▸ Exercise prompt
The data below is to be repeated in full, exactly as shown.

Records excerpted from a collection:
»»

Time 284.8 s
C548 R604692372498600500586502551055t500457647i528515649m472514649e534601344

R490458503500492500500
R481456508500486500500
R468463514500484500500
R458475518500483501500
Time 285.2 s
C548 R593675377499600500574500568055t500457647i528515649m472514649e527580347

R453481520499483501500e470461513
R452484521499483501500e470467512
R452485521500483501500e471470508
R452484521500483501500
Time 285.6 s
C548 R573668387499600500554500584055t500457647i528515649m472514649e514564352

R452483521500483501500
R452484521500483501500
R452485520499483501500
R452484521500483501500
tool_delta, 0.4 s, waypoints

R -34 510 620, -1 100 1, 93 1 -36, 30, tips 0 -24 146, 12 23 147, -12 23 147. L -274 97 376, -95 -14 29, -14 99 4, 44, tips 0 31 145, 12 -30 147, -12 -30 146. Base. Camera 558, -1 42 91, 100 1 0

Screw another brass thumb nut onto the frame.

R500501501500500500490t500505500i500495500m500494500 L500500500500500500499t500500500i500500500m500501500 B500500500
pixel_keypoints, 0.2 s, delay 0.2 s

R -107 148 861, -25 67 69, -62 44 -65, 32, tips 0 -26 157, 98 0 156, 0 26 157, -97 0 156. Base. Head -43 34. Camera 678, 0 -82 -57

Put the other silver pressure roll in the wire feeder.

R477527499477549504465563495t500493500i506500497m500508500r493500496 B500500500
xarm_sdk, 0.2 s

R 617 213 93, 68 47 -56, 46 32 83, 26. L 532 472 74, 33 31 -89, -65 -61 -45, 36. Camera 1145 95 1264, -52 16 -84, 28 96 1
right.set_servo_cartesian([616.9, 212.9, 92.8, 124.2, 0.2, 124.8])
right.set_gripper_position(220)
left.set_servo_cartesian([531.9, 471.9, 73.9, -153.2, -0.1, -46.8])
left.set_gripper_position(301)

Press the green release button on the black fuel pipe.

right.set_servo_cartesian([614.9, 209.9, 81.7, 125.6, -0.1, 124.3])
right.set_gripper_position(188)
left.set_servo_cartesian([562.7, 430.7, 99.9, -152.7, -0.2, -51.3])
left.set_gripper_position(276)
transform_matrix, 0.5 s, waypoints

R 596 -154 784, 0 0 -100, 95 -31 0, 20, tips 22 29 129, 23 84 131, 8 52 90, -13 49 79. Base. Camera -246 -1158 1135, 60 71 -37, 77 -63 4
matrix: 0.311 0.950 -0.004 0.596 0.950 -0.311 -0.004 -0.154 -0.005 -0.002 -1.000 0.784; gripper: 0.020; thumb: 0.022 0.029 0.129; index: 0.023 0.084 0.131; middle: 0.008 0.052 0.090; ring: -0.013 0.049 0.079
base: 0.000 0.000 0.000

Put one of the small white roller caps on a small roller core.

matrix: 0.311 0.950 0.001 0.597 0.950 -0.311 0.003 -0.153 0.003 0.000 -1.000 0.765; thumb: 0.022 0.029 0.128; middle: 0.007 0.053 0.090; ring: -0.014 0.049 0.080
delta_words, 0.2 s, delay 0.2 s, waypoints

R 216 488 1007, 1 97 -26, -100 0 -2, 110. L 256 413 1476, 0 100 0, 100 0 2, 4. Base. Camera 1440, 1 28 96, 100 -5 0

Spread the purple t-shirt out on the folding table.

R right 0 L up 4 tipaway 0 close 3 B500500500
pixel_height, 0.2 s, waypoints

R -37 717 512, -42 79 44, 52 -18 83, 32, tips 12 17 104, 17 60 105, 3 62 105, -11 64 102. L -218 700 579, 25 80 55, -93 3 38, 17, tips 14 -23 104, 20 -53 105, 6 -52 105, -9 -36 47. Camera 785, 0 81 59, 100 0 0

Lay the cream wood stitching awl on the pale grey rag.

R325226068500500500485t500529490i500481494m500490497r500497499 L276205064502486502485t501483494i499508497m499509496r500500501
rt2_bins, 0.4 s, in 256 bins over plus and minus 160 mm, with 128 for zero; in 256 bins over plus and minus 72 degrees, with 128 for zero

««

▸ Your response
Time 284.8 s
C548 R604692372498600500586502551055t500457647i528515649m472514649e534601344

R490458503500492500500
R481456508500486500500
R468463514500484500500
R458475518500483501500
Time 285.2 s
C548 R593675377499600500574500568055t500457647i528515649m472514649e527580347

R453481520499483501500e470461513
R452484521499483501500e470467512
R452485521500483501500e471470508
R452484521500483501500
Time 285.6 s
C548 R573668387499600500554500584055t500457647i528515649m472514649e514564352

R452483521500483501500
R452484521500483501500
R452485520499483501500
R452484521500483501500
tool_delta, 0.4 s, waypoints

R -34 510 620, -1 100 1, 93 1 -36, 30, tips 0 -24 146, 12 23 147, -12 23 147. L -274 97 376, -95 -14 29, -14 99 4, 44, tips 0 31 145, 12 -30 147, -12 -30 146. Base. Camera 558, -1 42 91, 100 1 0

Screw another brass thumb nut onto the frame.

R500501501500500500490t500505500i500495500m500494500 L500500500500500500499t500500500i500500500m500501500 B500500500
pixel_keypoints, 0.2 s, delay 0.2 s

R -107 148 861, -25 67 69, -62 44 -65, 32, tips 0 -26 157, 98 0 156, 0 26 157, -97 0 156. Base. Head -43 34. Camera 678, 0 -82 -57

Put the other silver pressure roll in the wire feeder.

R477527499477549504465563495t500493500i506500497m500508500r493500496 B500500500
xarm_sdk, 0.2 s

R 617 213 93, 68 47 -56, 46 32 83, 26. L 532 472 74, 33 31 -89, -65 -61 -45, 36. Camera 1145 95 1264, -52 16 -84, 28 96 1
right.set_servo_cartesian([616.9, 212.9, 92.8, 124.2, 0.2, 124.8])
right.set_gripper_position(220)
left.set_servo_cartesian([531.9, 471.9, 73.9, -153.2, -0.1, -46.8])
left.set_gripper_position(301)

Press the green release button on the black fuel pipe.

right.set_servo_cartesian([614.9, 209.9, 81.7, 125.6, -0.1, 124.3])
right.set_gripper_position(188)
left.set_servo_cartesian([562.7, 430.7, 99.9, -152.7, -0.2, -51.3])
left.set_gripper_position(276)
transform_matrix, 0.5 s, waypoints

R 596 -154 784, 0 0 -100, 95 -31 0, 20, tips 22 29 129, 23 84 131, 8 52 90, -13 49 79. Base. Camera -246 -1158 1135, 60 71 -37, 77 -63 4
matrix: 0.311 0.950 -0.004 0.596 0.950 -0.311 -0.004 -0.154 -0.005 -0.002 -1.000 0.784; gripper: 0.020; thumb: 0.022 0.029 0.129; index: 0.023 0.084 0.131; middle: 0.008 0.052 0.090; ring: -0.013 0.049 0.079
base: 0.000 0.000 0.000

Put one of the small white roller caps on a small roller core.

matrix: 0.311 0.950 0.001 0.597 0.950 -0.311 0.003 -0.153 0.003 0.000 -1.000 0.765; thumb: 0.022 0.029 0.128; middle: 0.007 0.053 0.090; ring: -0.014 0.049 0.080
delta_words, 0.2 s, delay 0.2 s, waypoints

R 216 488 1007, 1 97 -26, -100 0 -2, 110. L 256 413 1476, 0 100 0, 100 0 2, 4. Base. Camera 1440, 1 28 96, 100 -5 0

Spread the purple t-shirt out on the folding table.

R right 0 L up 4 tipaway 0 close 3 B500500500
pixel_height, 0.2 s, waypoints

R -37 717 512, -42 79 44, 52 -18 83, 32, tips 12 17 104, 17 60 105, 3 62 105, -11 64 102. L -218 700 579, 25 80 55, -93 3 38, 17, tips 14 -23 104, 20 -53 105, 6 -52 105, -9 -36 47. Camera 785, 0 81 59, 100 0 0

Lay the cream wood stitching awl on the pale grey rag.

R325226068500500500485t500529490i500481494m500490497r500497499 L276205064502486502485t501483494i499508497m499509496r500500501
rt2_bins, 0.4 s, in 256 bins over plus and minus 160 mm, with 128 for zero; in 256 bins over plus and minus 72 degrees, with 128 for zero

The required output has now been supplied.